2013-01-04 Thread lemonsqueeze
Package: tcpstat
Version: 1.5-7
Severity: normal
Tags: patch

When running tcpstat in capture mode, output hangs while no packets
arrive. For example

  # tcpstat -i eth0 1

should print output every second, but instead hangs while there's no
network traffic. Missing output comes up all at once once a packet
arrives. (actually even when there is traffic the output timing is off,
but less obvious)

This bug is known and documented in the man page.
Packages based on upstream v1.5 code are affected.
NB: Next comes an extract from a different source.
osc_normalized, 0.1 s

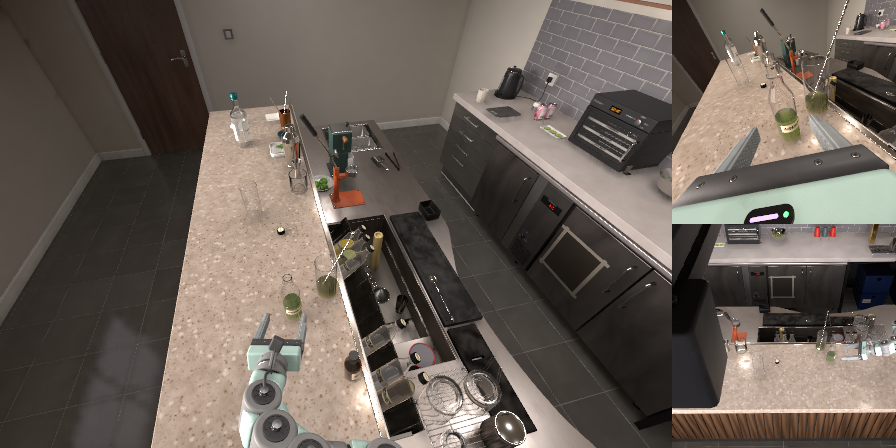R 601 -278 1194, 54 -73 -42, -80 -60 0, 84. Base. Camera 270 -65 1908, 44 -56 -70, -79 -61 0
Here is a patch against 1.5-7 that fixes it. Contacted upstream about
it, it is unclear if new versions of the package will be released, so
posting it here.

- main loop, fix untimely display in live capture mode:
  all: decoupled data logic and display logic,
  process.c: changed alarm handler to catch interval timeouts.
 capture_seconds logic now on top of interval
 logic.
- use setitimer() instead of ualarm(): not limited to 1s (linux)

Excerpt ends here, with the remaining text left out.